『卑弥呼』第114話「庭」
『ビッグコミックオリジナル』2023年9月5日号掲載分の感想です。前回は、ヤノハがミマト将軍とイクメとミマアキに、津島(ツシマ、現在の対馬でしょう)国のアビル王の毒殺のため、アビル王には不老長寿の秘薬(実は毒薬)を贈り、それ以外の山社(ヤマト)連合諸国の王には同じ色の粉末の身体によい薬を贈る、と明かしたところで終了しました。今回は、加羅(伽耶、朝鮮半島)を目指す那(ナ)国のトメ将軍一行が、津島国の鰐浦(ワニノウラ)に休息と物資調達のため停泊した場面から始まります。トメ将軍一行には、伊岐(イキ、現在の壱岐諸島でしょう)国の日守(ヒマモ)りで、伊岐から黒島までの示齊(ジサイ、航海のさいに、万人の不幸・災厄を一身に引き受けて人柱になる神職で、航海中は髭を剃らず、衣服を替えず、虱も取らず、肉食を絶ちます)を務めたアシナカの縁戚で、加羅までの航海の示齊を務めることになったイセキと、ヤノハと旧知の漢人(という分類を作中の舞台である紀元後3世紀に用いてよいのか、疑問は残りますが)である何(ハウ)がいます。夜が明けたにも関わらず港には誰もおらず、どこかから我々を監視しているのだろう、とトメ将軍一行は推測します。島民である自分だけが上陸を許されているようだ、と考えたイセキは、他の乗員に舟に残るよう言って舟から降ります。港には物資とともに阿比留(アビル)文字で書かれている竹簡が置かれていました。それはワニ一族からのもので、ワニ一族は日出る国、つまり日下(ヒノモト)と敵対する那国の旅人に力を貸すことはできないので、少しの食糧と水を用意したから、休息後にすぐ旅立つよう、促すものでした。トメ将軍一行は、ワニ一族の心遣いに感謝します。

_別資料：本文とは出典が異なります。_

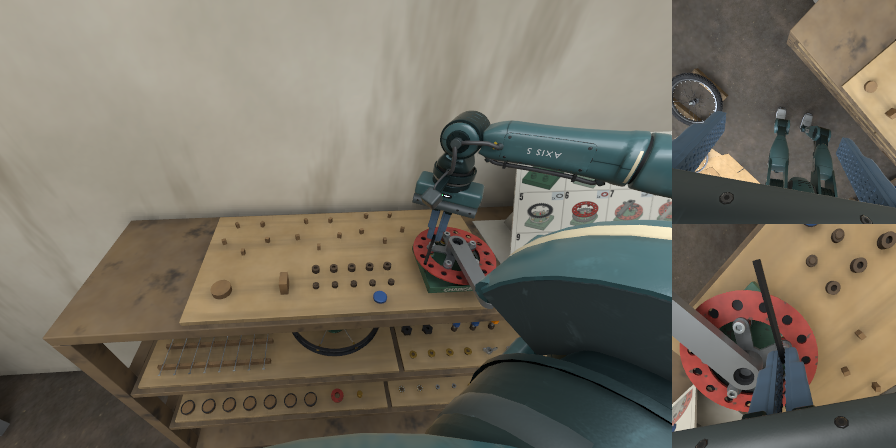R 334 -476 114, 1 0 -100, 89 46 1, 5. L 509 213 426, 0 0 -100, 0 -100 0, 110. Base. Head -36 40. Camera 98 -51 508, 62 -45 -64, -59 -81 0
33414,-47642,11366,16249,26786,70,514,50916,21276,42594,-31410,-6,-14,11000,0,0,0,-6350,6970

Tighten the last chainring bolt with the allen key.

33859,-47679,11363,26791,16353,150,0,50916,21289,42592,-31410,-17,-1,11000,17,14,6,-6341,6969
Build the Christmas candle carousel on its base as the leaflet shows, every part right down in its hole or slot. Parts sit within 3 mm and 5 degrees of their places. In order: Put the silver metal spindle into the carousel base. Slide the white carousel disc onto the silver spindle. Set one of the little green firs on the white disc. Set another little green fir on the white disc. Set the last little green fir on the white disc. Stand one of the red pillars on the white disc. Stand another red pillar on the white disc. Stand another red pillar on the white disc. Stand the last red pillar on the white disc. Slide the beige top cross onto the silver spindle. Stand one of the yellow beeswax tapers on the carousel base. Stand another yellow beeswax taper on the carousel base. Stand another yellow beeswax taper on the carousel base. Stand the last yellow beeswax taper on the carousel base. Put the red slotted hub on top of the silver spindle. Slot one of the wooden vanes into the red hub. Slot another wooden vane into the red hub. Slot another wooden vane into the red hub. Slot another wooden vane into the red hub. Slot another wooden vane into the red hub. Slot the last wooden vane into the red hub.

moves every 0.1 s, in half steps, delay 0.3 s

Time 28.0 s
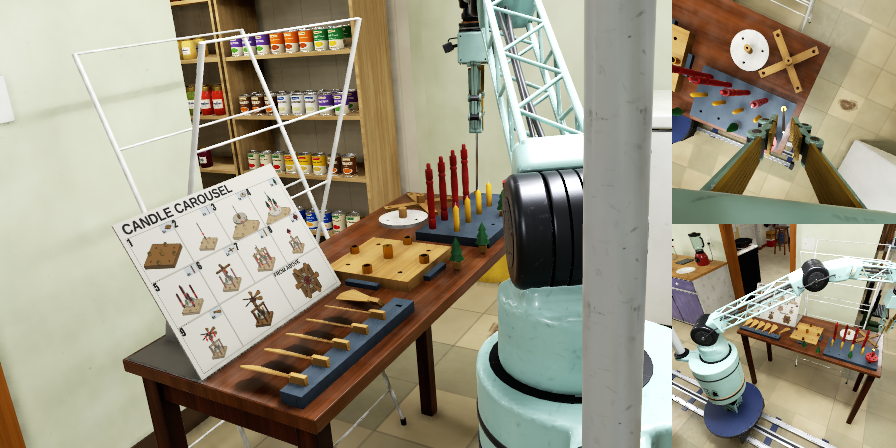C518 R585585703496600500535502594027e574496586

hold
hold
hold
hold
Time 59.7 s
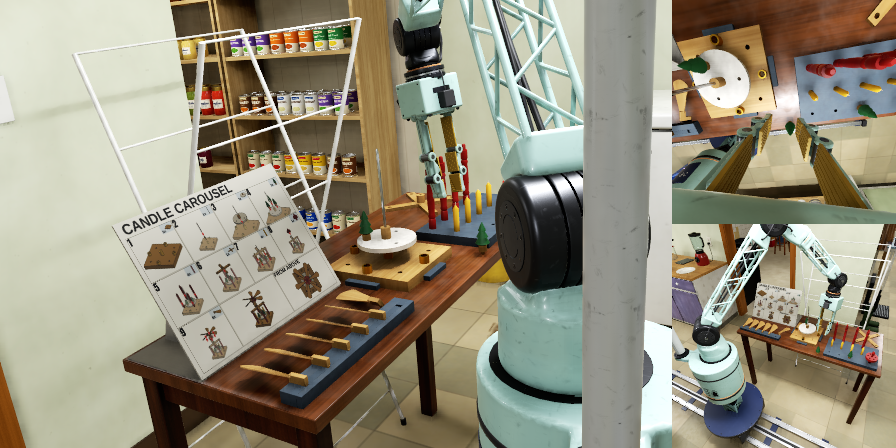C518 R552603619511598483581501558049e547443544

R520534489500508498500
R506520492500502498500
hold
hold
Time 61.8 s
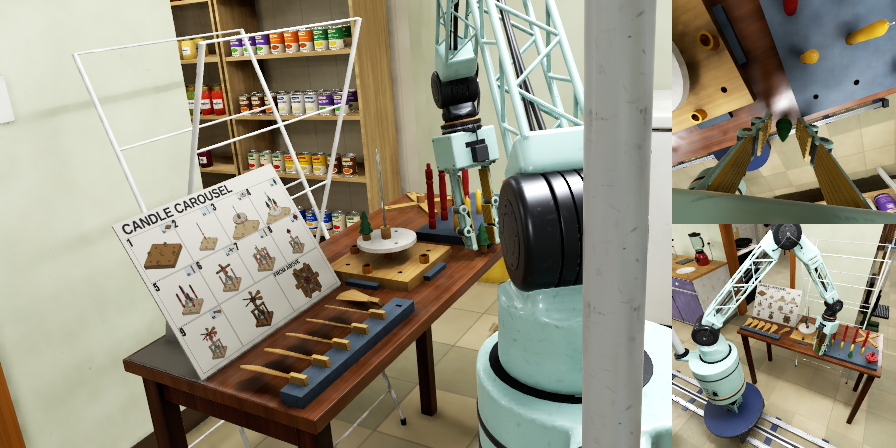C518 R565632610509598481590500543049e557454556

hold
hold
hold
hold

日下国の庵戸宮(イオトノミヤ)では、吉備津彦(キビツヒコ)とモモソが対面していました。庵戸宮は先代のトニ王(大日本根子彦太瓊天皇、つまり記紀の第7代孝霊天皇でしょうか)が厲鬼(レイキ)、つまり疫病から民を守るために遷都した場所なのに、そこを我々にくれるとは、新たに即位したクニクル王(記紀の孝元天皇、つまり大日本根子彦国牽天皇でしょうか)は実に気前がよい、と吉備津彦は上機嫌です。クニクル王は庵戸宮を捨てて軽(カル)に新しく都を造るそうだ、と言う兄の吉備津彦(第90話の吉備津彦の台詞からは、モモソが吉備津彦の姉と解釈できそうでしたが、どちらが本作の設定なのでしょうか)に対してモモソは、自分がクニクル王に進言したお告げだ、と言います。王君(クニクル王)を言いくるめたのか、と吉備津彦に問われたモモソは、人聞きが悪い、と否定し、天照様のご神託だと答えます。モモソから金砂(カナスナ)国の情勢を問われた吉備津彦は、日下傘下の汗入(アセイリ、後の伯耆国の汗入郡でしょうか)と事代主(コトシロヌシ)の出雲の二つに割れたままだ、と答えます。事代主を捕らえて自分に送っていただければ、と言うモモソに、二柱の顕人神(アラヒトガミ)が夫婦になれば戦わずして国は一つになる、と吉備津彦は応じます。それには筑紫島(ツクシノシマ、九州を指すと思われます)の日見子(ヒミコ)、つまりヤノハが邪魔なのか、とモモソに問われた吉備津彦は、金砂国の戦場を丹念にさらって、山社連合がフトニ王の命を奪った弓を発見した、とモモソに伝えます。これは瞬時に10本の矢を発射する連弩で、我々もその武器を携えれば次の勝利は確実ですね、と言うモモソに、そう焦るな、と吉備津彦は諭します。海の彼方(朝鮮半島など大陸)の鉄板(カネイタ)が途絶えた昨今では、自力で鉄の確保が必要になった、というわけです。俘虜にした鬼国(キノクニ)のタタラ人がいるではないか、と問うモモソに、思ったより人数が少なく、量産には時間がかかる、と吉備津彦は答えます。その間に筑紫島の日見子(ヤノハ)が彼方の大国(現時点では後漢)に使者を送ったらどうするのか、とモモソに問われた吉備津彦は、山社を離れてくれれば手は打てる、と答えます。山社の日見子は不死身ではないかと思えるほど悪運が強い、と呆れるように言う吉備津彦に、山社の日見子の最大の弱点を教えようか、とモモソは言います。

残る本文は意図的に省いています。